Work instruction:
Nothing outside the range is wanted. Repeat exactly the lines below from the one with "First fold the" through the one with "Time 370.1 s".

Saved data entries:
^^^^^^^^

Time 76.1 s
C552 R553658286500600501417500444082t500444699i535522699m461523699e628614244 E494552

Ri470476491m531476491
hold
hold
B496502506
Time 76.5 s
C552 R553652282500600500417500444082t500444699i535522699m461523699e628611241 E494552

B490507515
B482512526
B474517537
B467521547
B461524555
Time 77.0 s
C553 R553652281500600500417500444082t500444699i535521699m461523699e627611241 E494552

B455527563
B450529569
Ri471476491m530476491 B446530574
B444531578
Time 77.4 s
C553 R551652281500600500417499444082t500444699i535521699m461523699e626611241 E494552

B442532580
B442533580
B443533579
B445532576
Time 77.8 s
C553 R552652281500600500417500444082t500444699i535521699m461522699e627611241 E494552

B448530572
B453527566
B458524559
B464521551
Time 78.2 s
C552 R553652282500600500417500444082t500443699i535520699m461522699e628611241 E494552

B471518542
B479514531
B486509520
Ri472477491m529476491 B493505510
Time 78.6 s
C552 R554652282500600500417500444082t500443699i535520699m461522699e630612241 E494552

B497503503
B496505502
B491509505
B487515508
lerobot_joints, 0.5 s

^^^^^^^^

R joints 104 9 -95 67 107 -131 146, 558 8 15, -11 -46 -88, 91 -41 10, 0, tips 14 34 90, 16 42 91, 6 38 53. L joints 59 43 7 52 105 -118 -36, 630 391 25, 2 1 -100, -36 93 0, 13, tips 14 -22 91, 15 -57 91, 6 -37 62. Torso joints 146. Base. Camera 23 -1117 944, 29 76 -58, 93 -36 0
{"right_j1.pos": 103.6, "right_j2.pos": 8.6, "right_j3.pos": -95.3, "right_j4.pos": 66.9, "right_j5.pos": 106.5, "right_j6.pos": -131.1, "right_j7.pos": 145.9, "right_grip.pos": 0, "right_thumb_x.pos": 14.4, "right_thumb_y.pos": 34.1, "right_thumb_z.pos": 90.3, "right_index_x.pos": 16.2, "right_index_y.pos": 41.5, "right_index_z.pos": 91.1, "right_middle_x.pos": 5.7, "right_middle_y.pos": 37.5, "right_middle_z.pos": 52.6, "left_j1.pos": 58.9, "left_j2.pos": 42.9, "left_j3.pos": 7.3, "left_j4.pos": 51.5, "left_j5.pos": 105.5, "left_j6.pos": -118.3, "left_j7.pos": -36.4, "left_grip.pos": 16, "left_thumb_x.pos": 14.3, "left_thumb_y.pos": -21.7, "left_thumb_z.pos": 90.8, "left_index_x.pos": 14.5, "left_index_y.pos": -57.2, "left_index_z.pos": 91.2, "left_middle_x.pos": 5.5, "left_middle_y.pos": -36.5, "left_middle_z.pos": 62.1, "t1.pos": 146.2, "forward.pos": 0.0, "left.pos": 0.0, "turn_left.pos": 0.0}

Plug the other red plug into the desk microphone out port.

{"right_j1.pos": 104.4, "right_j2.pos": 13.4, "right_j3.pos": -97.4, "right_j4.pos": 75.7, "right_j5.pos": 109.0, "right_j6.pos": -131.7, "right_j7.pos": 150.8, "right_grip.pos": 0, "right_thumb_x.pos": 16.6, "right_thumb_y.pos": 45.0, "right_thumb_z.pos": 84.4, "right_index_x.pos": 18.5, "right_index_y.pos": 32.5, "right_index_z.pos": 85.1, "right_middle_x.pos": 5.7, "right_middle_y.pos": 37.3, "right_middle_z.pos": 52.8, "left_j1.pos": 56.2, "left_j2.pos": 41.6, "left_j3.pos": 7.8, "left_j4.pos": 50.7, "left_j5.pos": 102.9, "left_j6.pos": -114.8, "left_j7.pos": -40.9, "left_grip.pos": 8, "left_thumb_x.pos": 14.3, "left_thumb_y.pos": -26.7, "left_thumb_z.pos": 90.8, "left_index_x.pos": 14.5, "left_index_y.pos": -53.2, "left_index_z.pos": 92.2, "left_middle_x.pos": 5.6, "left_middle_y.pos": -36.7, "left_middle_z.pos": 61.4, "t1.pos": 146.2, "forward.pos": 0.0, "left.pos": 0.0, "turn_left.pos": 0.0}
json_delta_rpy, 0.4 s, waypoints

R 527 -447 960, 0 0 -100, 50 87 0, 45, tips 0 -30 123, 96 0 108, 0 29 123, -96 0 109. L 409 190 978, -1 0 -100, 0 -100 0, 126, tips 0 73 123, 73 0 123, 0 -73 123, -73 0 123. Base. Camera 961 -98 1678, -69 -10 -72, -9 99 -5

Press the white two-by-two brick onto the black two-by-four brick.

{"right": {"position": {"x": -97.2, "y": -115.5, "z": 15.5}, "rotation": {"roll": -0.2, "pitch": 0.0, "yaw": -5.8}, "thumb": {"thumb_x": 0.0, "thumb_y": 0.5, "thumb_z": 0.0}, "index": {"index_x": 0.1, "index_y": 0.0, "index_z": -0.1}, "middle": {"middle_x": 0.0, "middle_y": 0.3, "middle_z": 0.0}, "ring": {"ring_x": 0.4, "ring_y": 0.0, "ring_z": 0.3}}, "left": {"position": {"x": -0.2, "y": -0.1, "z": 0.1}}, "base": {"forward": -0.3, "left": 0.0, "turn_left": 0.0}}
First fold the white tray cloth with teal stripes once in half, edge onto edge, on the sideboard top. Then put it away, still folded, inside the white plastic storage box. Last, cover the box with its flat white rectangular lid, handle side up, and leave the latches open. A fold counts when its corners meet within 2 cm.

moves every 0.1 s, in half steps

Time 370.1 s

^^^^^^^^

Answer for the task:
First fold the white tray cloth with teal stripes once in half, edge onto edge, on the sideboard top. Then put it away, still folded, inside the white plastic storage box. Last, cover the box with its flat white rectangular lid, handle side up, and leave the latches open. A fold counts when its corners meet within 2 cm.

moves every 0.1 s, in half steps

Time 370.1 s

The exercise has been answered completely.